BEIJING (Reuters) ? A group of U.S. governors visiting China skirted national-level bilateral trade frictions on Wednesday and instead made their best pitches for Chinese investment they hope will spur their foundering economies back home.
Delegation leader and Washington state Governor Christine Gregoire, whose state's top trade partner is China despite the long border it shares with Canada, said a controversial U.S. bill targeting China's currency had taken a back seat.
"Actually, I am surprised that it didn't come up more in our conversation," she told Reuters on the sidelines of the second U.S.-China Governors Dialogue in Beijing.
Last week, the U.S. Senate approved a bill to pressure China to raise the value of its yuan against the dollar, which many U.S. lawmakers contend is undervalued by as much as 15 to 40 percent, giving Chinese companies a price advantage in international markets.
The bill is sitting in the House of Representatives, where Speaker John Boehner, the top Republican in Congress, has called the legislation "dangerous" because of its potential to start a trade war.
Beijing says the bill violates World Trade Organization rules and could spur a trade war that would jeopardize global economic recovery if it became law.
"There was a recognition that there are economic issues but that there is also a layer of politics that we are going to have to understand over the course of the next year, and not let politics interfere with what we are trying to create here," Gregoire said.
What they are trying to create are jobs -- American jobs.
The visit, which grew out of Chinese President Hu Jintao's visit to the United States in January, marked something of a reversal of decades-old dynamics, when Chinese delegations crossed the Pacific to sell their manufacturing capabilities.
U.S. lawmakers are wrangling over U.S. President Barack Obama's job bill, which was designed to ease stubborn unemployment figures and create an estimated 2 million jobs with a mixture of stimulus spending and tax cuts for the middle class and small businesses.
On Wednesday, Gregoire and the governors from Hawaii, Georgia, North Carolina and the U.S. territories of Guam and the Northern Mariana Islands, had the ears of their counterparts from Chinese provinces.
Gregoire said the United States needed to work harder to "dispel all of the misinformation" that Chinese investment was not welcome in the United States.
"We welcome those who want to do business, those who want to invest, and the people of China to come as tourists to our country. And we are going to do everything that we can in the months and years ahead to make that clear," she told the forum.
FDI, PLEASE
China's foreign direct investment, which involves buying or setting up businesses rather than simply investing in financial market assets such as U.S. Treasuries, has been growing at a phenomenal pace.
It jumped from $12 billion in 2005 to $57 billion in 2009, despite the global recession and financial crisis that year, according to a report from a Columbia University think tank.

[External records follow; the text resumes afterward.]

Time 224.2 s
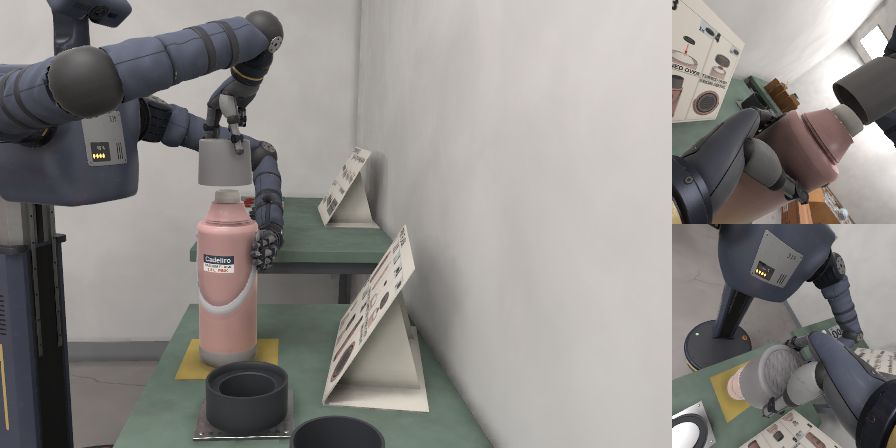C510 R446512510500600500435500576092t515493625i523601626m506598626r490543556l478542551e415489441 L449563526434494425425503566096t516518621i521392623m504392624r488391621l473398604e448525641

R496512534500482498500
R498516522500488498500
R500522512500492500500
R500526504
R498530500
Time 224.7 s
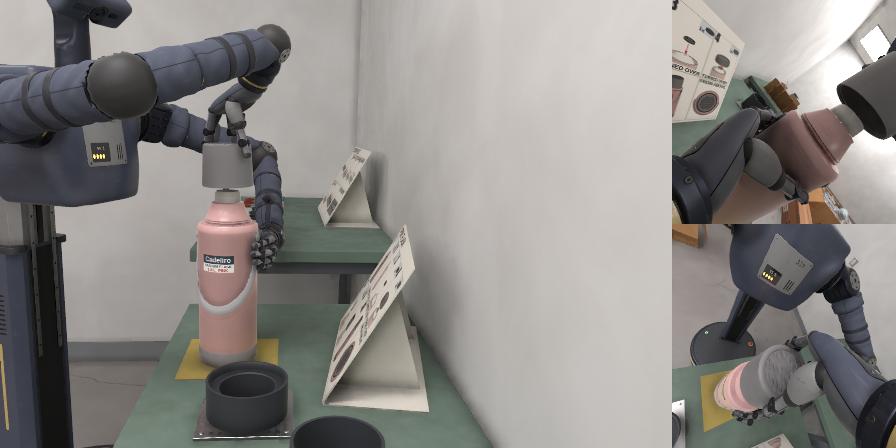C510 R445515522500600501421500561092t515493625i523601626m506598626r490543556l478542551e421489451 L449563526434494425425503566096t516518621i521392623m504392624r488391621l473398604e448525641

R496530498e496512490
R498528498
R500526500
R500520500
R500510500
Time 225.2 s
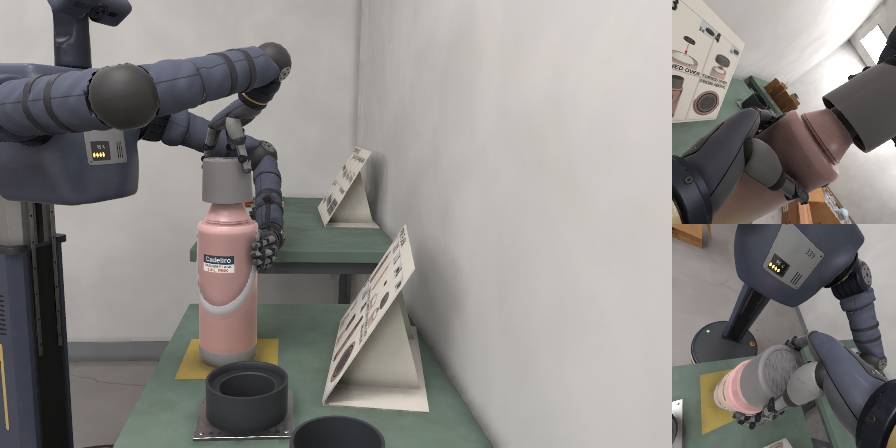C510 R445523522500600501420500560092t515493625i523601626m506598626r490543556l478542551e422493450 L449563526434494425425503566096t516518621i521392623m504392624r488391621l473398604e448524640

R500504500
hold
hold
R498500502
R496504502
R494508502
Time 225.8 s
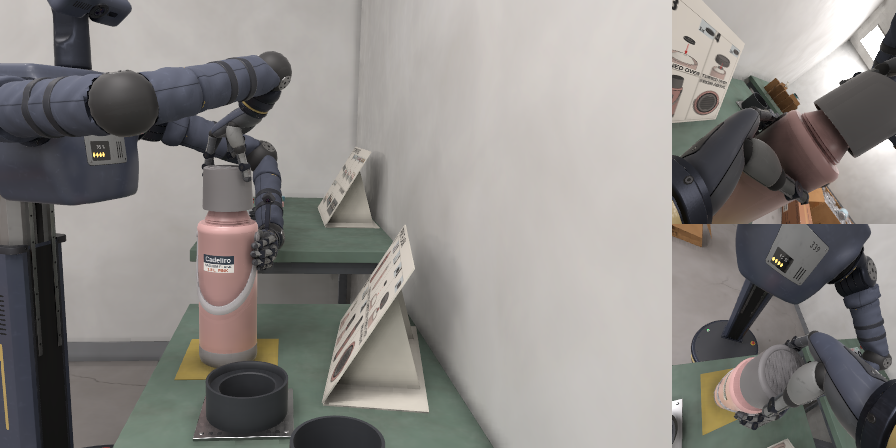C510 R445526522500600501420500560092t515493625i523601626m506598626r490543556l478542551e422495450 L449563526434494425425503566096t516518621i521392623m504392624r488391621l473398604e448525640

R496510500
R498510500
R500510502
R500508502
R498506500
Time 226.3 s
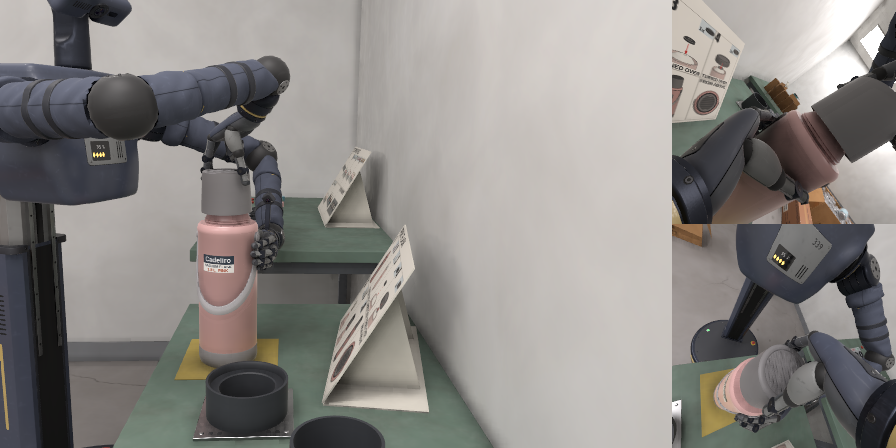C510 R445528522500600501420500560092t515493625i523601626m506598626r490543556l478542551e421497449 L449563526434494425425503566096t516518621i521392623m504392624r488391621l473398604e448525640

Wednesday's talks let U.S. governors make their best pitches to Communist Party officials and governors from eight Chinese provinces.
"First of all, our home prices are very low, our cost of living likewise is very low," Georgia Governor Nathan Deal said, adding that creating jobs was his top priority in office.
"Our manufacturing labor costs are lower than those of most of our competitors, and the cost of utilities are also lower than most other states. Georgia is a right to work state, and labor union membership is extremely low," he said.
North Carolina Governor Bev Perdue made a hard sell on her state's educated work force, biotech industry and its tourism industry.
The Communist Party boss of the wealthy eastern province of Zhejiang, Zhao Hongzhu, requested U.S. technology that China needs and that American businesses have been hesitant to sell over security and intellectual property concerns.
"The products that the United States needs, so long as they are made in Zhejiang, we will sell them without hesitation. The products that we need, we hope that the United States will not hesitate to sell to us, especially in high-tech industries," he said.